When my friend Sean sent me an email titled This is Fresh Air, I assumed he was linking me to a podcast from one of my beloved NPR programs. Of course, this was yet another lesson that assumptions and conclusion jumping are never a good plan, as his message was actually an invitation to a crew of fitness-forward friends to take an urban hike on San Francisco’s Barbary Coast Trail.
Are you asking yourself what an urban hike is? Yeah, I did that too. It sounded like something hipsters made up in case their fixie-bikes were under the weather, but actually urban hiking is not a new phenomenon. Urban hiking is simply the act of purposefully walking through a city with the intention of experiencing the city as you see fit. Typically it involves planning a trail or following a pre-determined trail, but even that aspect is up for negotiation.

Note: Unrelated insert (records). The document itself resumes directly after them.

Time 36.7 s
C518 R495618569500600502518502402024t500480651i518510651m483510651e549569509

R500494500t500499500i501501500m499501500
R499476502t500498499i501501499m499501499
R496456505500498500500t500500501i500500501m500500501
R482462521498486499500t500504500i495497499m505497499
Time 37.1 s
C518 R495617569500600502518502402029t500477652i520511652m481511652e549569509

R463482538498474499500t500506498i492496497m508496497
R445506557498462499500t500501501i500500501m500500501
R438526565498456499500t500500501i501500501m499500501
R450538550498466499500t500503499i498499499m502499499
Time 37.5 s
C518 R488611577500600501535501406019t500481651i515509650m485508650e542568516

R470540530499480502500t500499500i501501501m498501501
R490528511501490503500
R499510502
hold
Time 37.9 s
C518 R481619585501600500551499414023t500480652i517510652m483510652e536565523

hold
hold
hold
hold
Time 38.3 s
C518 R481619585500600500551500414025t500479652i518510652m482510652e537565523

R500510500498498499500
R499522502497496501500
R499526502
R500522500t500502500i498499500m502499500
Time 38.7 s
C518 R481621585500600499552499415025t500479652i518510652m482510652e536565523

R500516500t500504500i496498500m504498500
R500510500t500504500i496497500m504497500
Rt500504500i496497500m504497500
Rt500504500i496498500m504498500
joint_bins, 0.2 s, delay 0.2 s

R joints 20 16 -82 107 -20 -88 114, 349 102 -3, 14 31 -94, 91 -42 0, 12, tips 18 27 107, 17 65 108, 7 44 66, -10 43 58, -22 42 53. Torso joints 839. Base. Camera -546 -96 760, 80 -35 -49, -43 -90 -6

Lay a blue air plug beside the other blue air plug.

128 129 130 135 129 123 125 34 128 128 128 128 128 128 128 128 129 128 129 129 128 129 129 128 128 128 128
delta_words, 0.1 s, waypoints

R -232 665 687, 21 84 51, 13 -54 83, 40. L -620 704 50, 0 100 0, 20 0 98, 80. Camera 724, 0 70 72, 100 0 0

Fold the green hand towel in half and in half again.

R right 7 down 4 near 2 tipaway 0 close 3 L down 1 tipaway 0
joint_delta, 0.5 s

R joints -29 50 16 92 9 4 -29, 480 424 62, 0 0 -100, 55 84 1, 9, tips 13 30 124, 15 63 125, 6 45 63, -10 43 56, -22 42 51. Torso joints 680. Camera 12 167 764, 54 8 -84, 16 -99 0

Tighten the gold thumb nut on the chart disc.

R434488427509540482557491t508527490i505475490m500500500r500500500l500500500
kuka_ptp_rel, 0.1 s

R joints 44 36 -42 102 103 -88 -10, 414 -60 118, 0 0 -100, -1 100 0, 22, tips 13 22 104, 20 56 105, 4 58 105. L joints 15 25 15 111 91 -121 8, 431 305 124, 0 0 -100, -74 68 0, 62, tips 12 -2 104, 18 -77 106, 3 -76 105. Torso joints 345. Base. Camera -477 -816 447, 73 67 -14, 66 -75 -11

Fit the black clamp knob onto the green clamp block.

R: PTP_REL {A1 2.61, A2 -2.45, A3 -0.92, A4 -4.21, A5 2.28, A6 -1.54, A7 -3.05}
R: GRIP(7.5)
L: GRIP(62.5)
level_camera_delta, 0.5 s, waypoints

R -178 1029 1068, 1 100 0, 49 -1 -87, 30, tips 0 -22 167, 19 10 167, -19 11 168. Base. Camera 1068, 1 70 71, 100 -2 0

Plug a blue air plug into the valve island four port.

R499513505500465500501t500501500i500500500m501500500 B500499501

The game plan was simple: five friends would take BART into the city, find a bookstore that sells the map of the trail, enjoy the gloriousness of the trail, and maybe have some lunch. Our first hurdle came at exactly the second we stepped onto the BART platform. We’d just missed a train and being a weekend, BART trains only run every twenty minutes. So our hike began with standing and chatting, which was quite pleasant.
Hurdle number two came in the form of the bookstore that sells the trail tour-book was closed. So while we could follow the trail based on the bronze markers nestled into the sidewalk, we wouldn’t really get to know when we were passing the graveyard of Gold Rush ships, or the Pony Express stations. Hurdle number three was the really passionate man yelling at the top of his lungs and who scared the bejesus out of all of us. After all this though, there weren’t any more hurdles; instead, there was awesomeness!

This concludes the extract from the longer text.